A coupling model for the cooperative actuation mechanism of thermochemically responsive shape memory polymers

Thermochemically responsive shape memory polymers (SMPs) have attracted great interest in biomedical applications such as drug-releasing capsules and implantable medical stents, because body temperature can drive their shape recovery behaviors. However, it is difficult to determine the configurational dynamics of polymer segments due to the complexities of environmental stimuli (e.g. solute concentration, temperature change, and solvent diffusion). Besides, the cooperative actuation mechanism behind the thermochemical-driven shape memory effect (SME) is still poorly understood.
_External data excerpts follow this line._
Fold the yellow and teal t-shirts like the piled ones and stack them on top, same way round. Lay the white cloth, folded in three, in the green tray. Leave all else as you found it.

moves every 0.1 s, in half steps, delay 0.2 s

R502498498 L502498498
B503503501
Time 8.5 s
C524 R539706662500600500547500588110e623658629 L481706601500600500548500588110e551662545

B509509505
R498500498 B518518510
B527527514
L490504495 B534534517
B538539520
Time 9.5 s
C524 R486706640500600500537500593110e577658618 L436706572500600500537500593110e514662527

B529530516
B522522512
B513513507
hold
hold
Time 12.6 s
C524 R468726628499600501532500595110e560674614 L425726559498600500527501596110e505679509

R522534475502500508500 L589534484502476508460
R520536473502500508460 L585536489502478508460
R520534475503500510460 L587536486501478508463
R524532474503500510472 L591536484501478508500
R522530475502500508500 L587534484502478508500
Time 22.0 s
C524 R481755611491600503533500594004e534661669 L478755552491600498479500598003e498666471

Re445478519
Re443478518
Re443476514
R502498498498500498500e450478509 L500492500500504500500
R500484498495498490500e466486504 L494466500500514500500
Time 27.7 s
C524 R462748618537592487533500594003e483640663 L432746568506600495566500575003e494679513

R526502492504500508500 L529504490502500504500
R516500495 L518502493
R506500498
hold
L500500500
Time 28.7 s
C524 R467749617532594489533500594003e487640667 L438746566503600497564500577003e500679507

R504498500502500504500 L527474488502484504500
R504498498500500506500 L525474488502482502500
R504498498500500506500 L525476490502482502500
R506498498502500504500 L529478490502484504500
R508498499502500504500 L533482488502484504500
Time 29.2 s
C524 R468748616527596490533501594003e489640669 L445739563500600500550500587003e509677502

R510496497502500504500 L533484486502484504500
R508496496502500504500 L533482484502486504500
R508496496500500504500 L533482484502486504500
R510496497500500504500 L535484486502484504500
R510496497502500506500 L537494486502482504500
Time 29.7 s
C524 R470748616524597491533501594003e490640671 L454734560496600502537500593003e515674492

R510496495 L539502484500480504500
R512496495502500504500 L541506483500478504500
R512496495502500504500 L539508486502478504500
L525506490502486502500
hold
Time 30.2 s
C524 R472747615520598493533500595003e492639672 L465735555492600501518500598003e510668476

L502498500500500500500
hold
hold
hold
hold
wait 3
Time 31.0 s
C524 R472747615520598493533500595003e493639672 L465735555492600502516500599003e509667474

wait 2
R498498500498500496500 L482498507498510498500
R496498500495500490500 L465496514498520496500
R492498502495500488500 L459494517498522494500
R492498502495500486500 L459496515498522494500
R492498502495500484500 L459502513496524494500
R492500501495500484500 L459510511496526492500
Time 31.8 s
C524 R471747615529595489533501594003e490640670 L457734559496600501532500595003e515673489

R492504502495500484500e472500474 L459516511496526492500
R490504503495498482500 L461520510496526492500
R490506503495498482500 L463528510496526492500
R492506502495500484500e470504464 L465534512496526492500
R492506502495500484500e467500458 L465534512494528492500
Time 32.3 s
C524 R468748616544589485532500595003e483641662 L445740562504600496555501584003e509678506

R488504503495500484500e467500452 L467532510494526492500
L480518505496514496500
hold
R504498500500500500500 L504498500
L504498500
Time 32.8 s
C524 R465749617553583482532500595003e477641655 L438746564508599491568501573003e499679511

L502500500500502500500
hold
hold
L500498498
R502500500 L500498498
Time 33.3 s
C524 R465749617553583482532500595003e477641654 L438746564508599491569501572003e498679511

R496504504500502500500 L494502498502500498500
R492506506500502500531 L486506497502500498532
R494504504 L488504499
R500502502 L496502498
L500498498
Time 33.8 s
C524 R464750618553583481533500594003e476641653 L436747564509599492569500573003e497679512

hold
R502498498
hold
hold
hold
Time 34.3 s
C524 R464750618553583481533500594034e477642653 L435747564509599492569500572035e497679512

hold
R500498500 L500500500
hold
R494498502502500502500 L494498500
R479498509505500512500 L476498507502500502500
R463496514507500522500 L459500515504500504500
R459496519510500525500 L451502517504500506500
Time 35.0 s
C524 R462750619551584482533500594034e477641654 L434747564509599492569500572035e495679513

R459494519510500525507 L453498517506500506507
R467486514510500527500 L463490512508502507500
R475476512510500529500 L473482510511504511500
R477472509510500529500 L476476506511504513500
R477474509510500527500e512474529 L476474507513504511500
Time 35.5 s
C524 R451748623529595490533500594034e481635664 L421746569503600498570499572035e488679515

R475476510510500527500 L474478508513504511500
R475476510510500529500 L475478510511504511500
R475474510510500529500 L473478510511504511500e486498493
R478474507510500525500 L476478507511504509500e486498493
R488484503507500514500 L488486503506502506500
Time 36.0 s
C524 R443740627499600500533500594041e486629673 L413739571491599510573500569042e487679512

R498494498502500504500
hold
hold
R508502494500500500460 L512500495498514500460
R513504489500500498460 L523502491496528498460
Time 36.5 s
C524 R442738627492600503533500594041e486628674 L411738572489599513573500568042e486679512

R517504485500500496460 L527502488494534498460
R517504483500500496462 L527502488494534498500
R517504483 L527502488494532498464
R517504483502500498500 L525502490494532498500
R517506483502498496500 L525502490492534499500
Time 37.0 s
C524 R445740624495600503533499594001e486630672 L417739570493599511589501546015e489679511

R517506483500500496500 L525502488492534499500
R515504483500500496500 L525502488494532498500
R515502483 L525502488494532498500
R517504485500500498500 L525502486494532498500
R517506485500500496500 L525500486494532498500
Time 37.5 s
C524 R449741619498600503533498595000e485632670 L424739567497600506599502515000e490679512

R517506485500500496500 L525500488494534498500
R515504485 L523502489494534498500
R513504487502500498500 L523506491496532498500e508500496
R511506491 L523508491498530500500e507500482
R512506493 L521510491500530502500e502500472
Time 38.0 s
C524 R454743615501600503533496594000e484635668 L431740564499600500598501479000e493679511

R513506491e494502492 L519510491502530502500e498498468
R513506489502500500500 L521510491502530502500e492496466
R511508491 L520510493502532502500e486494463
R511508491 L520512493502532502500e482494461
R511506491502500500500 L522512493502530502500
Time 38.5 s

In this study, we describe the effects of temperature and solvent absorption on conformational rearrangements in SMPs using the size change of cooperative rearrangement region (CRR) derived from the Adam-Gibbs model. The quasi-lattice model is further combined with Fick's second law to characterize the kinetic diffusion behavior of solvent molecules in the CRR. The dependences of dual- and quadruple-SMEs in amorphous SMPs on immersion time, solution concentration, and programming temperature are quantitatively investigated using the proposed model. The theoretical results are also compared with experimental data and a good agreement is achieved. The proposed model is expected to provide theoretical guidance for understanding the working mechanism of thermochemically responsive SMPs and advancing their engineering applications.